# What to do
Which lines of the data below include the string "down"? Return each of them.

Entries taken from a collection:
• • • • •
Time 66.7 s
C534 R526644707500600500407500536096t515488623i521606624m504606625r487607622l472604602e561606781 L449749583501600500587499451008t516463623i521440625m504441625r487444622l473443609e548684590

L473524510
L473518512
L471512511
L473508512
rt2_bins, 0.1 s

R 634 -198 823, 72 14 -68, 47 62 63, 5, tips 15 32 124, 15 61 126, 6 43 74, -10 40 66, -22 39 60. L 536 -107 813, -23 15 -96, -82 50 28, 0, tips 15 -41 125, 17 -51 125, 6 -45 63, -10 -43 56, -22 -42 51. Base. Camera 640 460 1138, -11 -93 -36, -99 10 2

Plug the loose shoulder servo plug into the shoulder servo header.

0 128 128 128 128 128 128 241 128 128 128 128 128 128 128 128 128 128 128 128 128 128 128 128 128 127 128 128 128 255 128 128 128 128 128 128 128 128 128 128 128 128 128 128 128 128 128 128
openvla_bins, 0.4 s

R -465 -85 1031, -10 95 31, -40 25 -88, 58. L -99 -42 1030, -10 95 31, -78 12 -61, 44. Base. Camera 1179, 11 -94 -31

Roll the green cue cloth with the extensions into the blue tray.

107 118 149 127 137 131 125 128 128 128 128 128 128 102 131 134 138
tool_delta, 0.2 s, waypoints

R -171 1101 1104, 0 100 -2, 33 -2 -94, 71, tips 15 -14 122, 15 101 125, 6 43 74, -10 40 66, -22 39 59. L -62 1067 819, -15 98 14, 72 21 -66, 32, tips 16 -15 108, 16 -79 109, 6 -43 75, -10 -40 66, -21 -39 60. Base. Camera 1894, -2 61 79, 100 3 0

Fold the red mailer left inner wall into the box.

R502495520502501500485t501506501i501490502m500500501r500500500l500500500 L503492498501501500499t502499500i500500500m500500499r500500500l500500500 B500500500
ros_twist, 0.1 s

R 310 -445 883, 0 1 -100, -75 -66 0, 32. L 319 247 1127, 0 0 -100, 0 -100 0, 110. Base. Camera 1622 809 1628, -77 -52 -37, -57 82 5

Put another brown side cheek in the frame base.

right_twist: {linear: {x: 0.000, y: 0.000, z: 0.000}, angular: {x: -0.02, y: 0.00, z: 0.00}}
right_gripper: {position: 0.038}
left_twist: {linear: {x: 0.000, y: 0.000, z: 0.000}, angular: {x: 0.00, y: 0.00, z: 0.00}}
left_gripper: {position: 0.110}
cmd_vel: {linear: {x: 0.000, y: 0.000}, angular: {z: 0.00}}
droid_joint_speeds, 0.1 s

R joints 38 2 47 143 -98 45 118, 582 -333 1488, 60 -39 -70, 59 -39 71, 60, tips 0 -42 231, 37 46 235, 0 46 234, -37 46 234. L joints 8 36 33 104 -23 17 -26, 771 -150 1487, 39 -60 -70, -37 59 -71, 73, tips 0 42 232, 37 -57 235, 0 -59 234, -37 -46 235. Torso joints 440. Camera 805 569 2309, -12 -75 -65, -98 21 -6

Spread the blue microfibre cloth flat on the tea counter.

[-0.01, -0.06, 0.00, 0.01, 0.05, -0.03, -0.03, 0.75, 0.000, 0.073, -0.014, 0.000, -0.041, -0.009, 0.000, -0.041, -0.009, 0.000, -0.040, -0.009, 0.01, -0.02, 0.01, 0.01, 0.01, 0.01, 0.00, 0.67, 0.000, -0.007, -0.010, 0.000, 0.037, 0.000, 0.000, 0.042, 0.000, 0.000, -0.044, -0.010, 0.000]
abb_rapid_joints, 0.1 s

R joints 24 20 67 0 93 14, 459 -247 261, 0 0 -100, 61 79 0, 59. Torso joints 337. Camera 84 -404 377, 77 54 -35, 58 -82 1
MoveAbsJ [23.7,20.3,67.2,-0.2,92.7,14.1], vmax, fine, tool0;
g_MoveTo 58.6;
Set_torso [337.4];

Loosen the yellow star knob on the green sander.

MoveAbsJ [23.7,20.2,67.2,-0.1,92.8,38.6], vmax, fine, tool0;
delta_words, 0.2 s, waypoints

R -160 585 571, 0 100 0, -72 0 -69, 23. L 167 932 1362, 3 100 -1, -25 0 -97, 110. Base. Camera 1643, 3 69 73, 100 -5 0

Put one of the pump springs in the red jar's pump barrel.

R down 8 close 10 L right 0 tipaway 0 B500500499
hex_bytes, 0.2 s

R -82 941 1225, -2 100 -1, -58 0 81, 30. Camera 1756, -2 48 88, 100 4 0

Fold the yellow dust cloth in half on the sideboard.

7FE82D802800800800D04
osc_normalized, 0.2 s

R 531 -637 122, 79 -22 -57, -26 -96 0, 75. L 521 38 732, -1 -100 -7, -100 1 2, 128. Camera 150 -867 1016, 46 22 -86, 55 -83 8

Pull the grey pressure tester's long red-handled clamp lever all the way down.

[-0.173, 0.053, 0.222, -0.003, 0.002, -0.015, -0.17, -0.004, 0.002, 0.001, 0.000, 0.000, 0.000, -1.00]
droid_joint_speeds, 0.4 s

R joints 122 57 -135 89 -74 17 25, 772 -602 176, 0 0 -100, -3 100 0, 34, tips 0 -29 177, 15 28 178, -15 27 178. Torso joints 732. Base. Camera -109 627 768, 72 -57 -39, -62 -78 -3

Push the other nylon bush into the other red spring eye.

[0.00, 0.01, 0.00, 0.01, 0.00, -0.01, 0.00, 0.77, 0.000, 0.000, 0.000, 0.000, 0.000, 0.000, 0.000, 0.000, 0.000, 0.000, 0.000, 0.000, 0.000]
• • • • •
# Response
R down 8 close 10 L right 0 tipaway 0 B500500499
Pull the grey pressure tester's long red-handled clamp lever all the way down.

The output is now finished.